Regarding the body changing, it can definitely create fear. I personally have been within 10 pounds of losing my 100th pound, and have gained more than 30 pounds back. It's very frustrating and it can be very discouraging.
I remember last February when I was 92 pounds down, I woke up one morning, and expected to be in my old 330-pound body, then feeling strange when I realized that I wasn't.
Don't give up! Understand that it is normal for people to go through these emotions when our physical appearance is changing.
Fitness Minutes: (72,557)
11/16/13 3:29 P
My skin is looser and my boobs are smaller and I am pretty sure I will still never be able to expose my midriff in public although my problem is not the fat, now!
It is hard to see because I think we all "hoped" we'd be "perfect" if we just lost the weight. Not true; unfortunately we have to change our definitions of perfect!

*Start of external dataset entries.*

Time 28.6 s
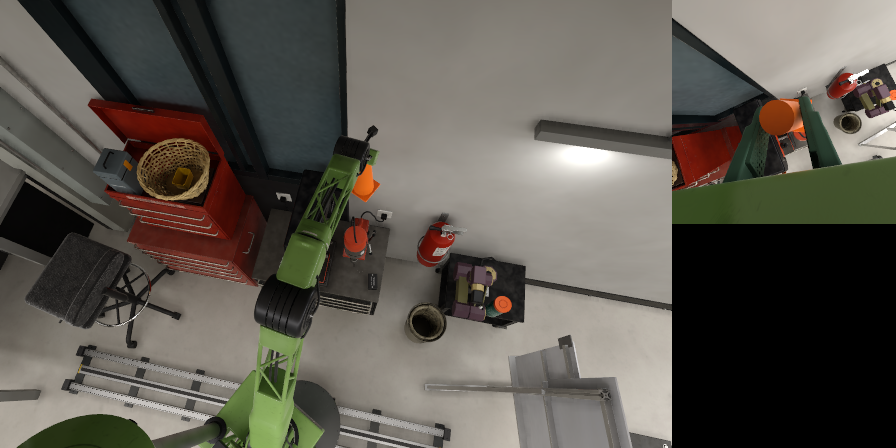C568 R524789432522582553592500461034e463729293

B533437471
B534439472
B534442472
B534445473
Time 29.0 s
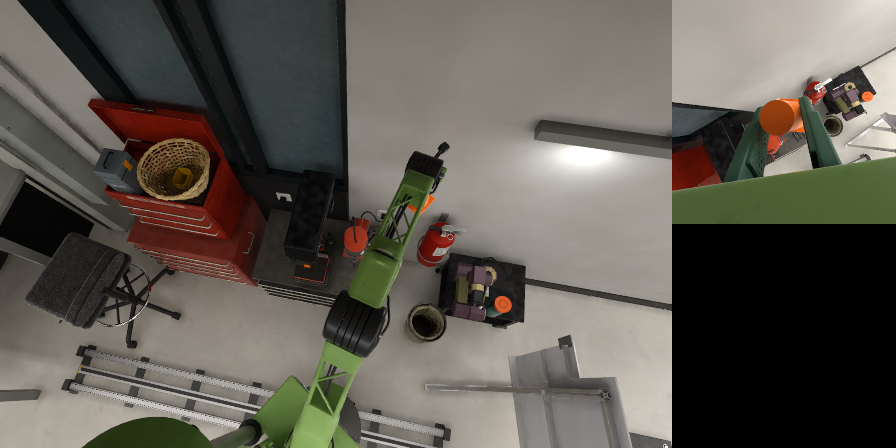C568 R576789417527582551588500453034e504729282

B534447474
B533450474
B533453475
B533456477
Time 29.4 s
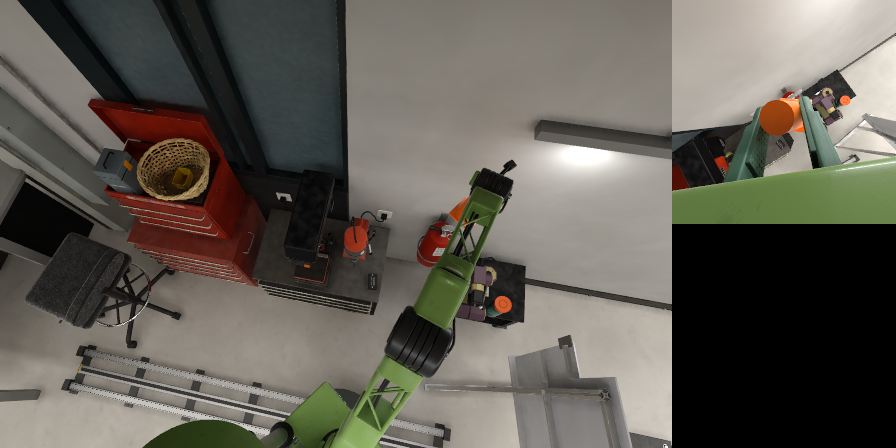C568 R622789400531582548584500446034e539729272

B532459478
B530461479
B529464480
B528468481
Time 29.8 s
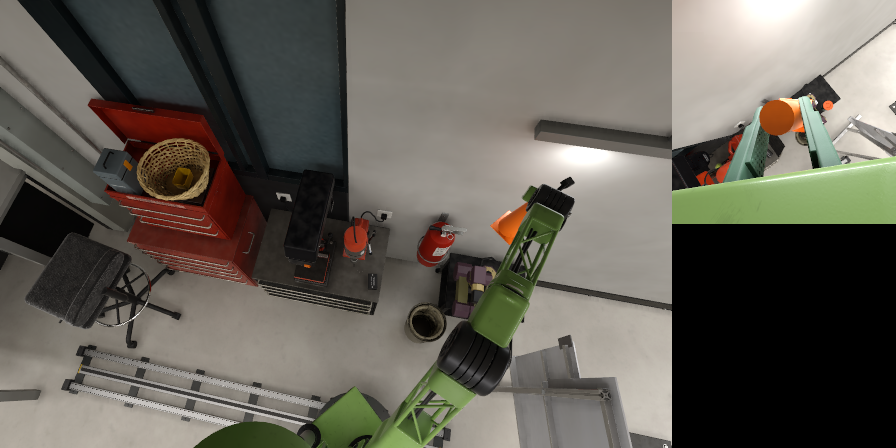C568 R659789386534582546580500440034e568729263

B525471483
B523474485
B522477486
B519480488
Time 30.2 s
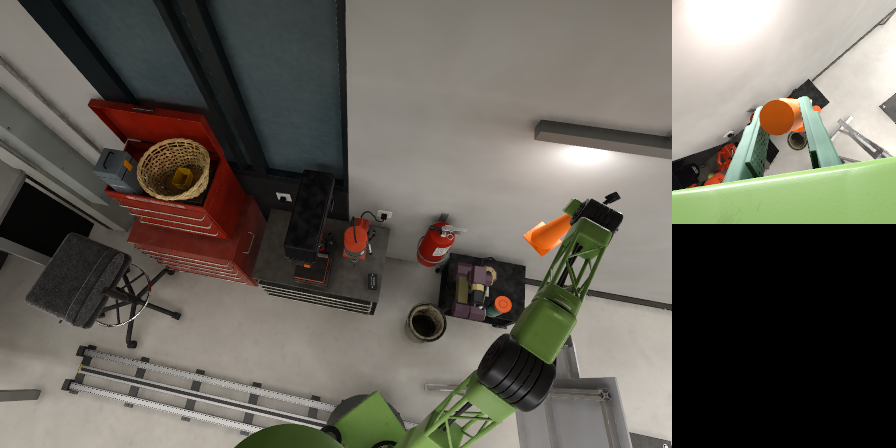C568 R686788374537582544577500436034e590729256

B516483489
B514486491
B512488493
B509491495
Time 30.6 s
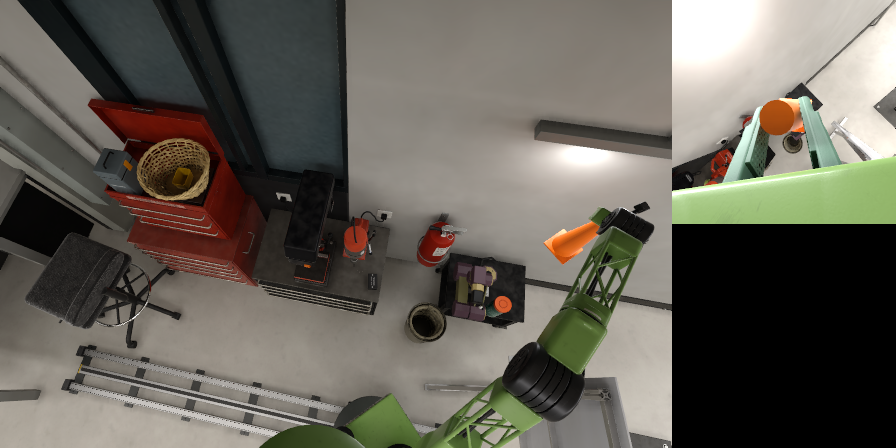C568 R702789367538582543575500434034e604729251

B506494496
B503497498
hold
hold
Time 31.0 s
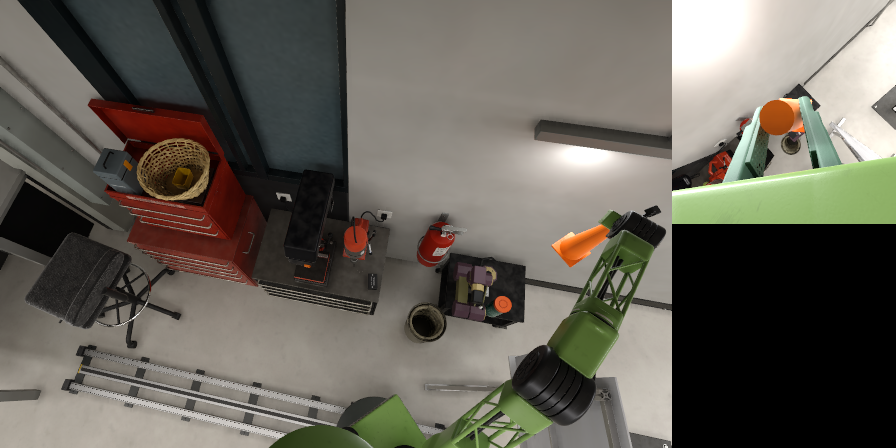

I am healthier and fitter and clothes fit me much better and I am (apparently) not "fat" anymore, according to a 24-year-old I work with, lol. I celebrate my success in getting stronger and I am learning to feel sexy in this new body, even if it is different from before. (I have to say, it's fascinating to have people talking to MY FACE now! )
Regarding body image and fears, You are NOT alone!!!!
After my RNY last Oct. I lost weight sometimes, slooooowly, sometimes in a spurt. Wearing winter clothes, I felt 'safe' cuz nobody really mentioned noticing my changes. However, In the Spring, I HAD to buy smaller clothes. DD#3 went shopping with me and 'supervised' my choices. With her 'advice' (insistence), I chose well-fitting, (but not trampy) spring bright color tops and jeans that didn't bag off my butt.
The comments from friends/acquaintances rolled in and completely overwhelmed me. Irrational fears blossomed. I was afraid I really didn't look different, that nobody would notice, that men would look and/or 'come on' to me, that my 'friends' would hate me (I did have to let go of a good fat-girl friendship with someone who became very jealous and competitive about weight loss (which I NEVER bragged or talked about. Only briefly answered specific questions.) Then I was afraid I would gain back my weight.
Now at 106 lbs down and 10-20 lbs to go (haven't decided yet), I have fleeting fears that I will lose TOO MUCH weight (WOW) along with the fear of gaining it all back.
It's a journey and every day I work on accepting where my body is at~~
Fitness Minutes: (2,155)
11/15/13 4:25 P
I'm so sorry for your loss.
This is normal, though, and probably just about everyone goes through it. Sometimes buying new clothes would help (having all my clothes falling off me made me feel just as nasty as my clothes being too tight did). Sometimes the insecurities would be as temporary as just ignoring them for that particular moment of feeling bad, and then the next morning would be fine again. Sometimes they lingered for a while.
It gets better.
Fitness Minutes: (10,785)
11/15/13 4:02 P
Gym, The grieving process is a roller coaster and I am so very sorry for the loss you suffered that put you on it. As women and Mothers our bodies change constantly and it certainly makes sense that the changes you are seeing in your body now can have a huge impact on your grieving process. I don't have any wonderful words of wisdom for you other than to suggest that you be patient and kind with yourself through this process. Try to remember that the part of your body where your daughter still lives is in your heart and no amount of weight gained or lost is going to affect that.
Fitness Minutes: (6,245)
11/15/13 4:02 P
Thank you for this information. I am glad I am not the only one that is experiencing this.
Fitness Minutes: (277,333)
11/15/13 3:34 P
What you're experiencing is not unusual. There are a million billion diet books out there that will tell a person how to lose weight. What none of them tell you is that your body changes faster than your head. Basically, you need more time for your brain/psyche to adjust to your weight loss. And that's not something that happens overnight.
You may have read posts from other members who've lamented that they don't seem happy with their bodies inspite of having lost 50-100+ pounds. Losing that much weight requires a HUGE psychological change. And yet, the diet books make it seem that losing weight is as easy as dropping a clothing size. It's not. The diet books also make it sound that the minute we lose weight, we'll be happy with ourselves.
It really does take time to adjust to the new you. We're so used to being overweight, that once we lose the weight, being thin seems alien to us. And well, some people do use their weight as a buffer to the outside world. Many people do fear success. Being overweight can be a comfort zone that many people don't want to come out of.
Mostly, I think you need to be more patient with yourself.
Pardon the pun, but you will grow into your new body.
Edited by: ARCHIMEDESII at: 11/15/2013 (15:39)
Fitness Minutes: (6,245)
11/15/13 2:28 P
Does anyone else have issues with their body changing as they loss weight?
I am having issues with my body image as I lose the weight.
I am wondering if it is because I am saying goodbye to my old body the body I had when I lost my daughter could it be part of the grieving process?
I don't know I am just not comfortable in my skin right now. Almost to the point I am afraid of losing more weight.